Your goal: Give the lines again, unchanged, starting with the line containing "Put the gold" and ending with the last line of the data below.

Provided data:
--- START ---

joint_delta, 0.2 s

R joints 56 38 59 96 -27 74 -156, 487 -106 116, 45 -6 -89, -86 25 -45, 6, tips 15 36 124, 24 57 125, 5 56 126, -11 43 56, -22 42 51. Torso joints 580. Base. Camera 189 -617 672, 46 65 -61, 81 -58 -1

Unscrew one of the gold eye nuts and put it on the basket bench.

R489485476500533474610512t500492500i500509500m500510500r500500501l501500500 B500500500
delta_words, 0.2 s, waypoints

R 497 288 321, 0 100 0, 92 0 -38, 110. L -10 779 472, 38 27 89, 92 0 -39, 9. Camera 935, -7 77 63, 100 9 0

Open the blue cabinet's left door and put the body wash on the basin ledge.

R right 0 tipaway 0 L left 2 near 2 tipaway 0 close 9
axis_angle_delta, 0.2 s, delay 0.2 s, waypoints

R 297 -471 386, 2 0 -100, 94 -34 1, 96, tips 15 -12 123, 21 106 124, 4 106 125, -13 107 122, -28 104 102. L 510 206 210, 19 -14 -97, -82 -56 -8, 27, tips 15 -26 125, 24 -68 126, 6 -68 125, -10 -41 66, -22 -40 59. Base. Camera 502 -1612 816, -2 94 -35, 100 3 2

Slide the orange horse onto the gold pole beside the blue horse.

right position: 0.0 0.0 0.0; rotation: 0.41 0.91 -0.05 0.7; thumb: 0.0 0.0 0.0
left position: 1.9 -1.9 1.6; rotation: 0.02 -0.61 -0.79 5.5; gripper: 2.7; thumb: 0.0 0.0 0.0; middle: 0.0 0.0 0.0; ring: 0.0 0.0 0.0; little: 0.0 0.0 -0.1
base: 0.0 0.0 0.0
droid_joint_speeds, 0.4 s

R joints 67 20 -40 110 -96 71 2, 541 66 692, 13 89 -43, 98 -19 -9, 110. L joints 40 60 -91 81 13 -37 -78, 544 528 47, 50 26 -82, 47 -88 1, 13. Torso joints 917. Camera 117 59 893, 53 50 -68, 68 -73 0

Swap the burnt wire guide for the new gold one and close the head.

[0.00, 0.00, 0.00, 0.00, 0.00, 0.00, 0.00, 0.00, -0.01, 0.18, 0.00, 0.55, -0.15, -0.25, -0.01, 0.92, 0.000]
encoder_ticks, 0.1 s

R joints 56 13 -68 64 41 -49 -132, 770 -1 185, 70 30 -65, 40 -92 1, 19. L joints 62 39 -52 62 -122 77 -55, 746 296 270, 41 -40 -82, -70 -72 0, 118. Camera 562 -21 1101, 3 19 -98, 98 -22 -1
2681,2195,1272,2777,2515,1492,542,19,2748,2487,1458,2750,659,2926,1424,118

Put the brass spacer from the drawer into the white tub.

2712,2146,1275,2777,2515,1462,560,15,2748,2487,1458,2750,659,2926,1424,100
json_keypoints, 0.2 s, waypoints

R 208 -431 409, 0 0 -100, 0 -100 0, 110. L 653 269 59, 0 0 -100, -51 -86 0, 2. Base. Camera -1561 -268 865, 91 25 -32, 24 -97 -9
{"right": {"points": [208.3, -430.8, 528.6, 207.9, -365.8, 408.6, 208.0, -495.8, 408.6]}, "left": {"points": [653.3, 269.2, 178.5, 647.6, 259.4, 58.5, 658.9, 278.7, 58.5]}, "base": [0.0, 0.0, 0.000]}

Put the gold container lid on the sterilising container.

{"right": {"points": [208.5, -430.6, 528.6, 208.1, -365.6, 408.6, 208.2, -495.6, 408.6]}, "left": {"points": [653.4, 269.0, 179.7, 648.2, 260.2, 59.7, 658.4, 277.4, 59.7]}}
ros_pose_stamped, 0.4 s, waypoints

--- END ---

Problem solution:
Put the gold container lid on the sterilising container.

{"right": {"points": [208.5, -430.6, 528.6, 208.1, -365.6, 408.6, 208.2, -495.6, 408.6]}, "left": {"points": [653.4, 269.0, 179.7, 648.2, 260.2, 59.7, 658.4, 277.4, 59.7]}}
ros_pose_stamped, 0.4 s, waypoints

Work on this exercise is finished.